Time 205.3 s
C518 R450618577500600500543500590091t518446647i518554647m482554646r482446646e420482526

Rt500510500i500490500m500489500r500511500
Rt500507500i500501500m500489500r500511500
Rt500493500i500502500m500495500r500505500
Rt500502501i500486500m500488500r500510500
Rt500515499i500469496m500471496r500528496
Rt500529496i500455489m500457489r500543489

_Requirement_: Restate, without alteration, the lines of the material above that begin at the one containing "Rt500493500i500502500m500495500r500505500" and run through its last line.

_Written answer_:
Rt500493500i500502500m500495500r500505500
Rt500502501i500486500m500488500r500510500
Rt500515499i500469496m500471496r500528496
Rt500529496i500455489m500457489r500543489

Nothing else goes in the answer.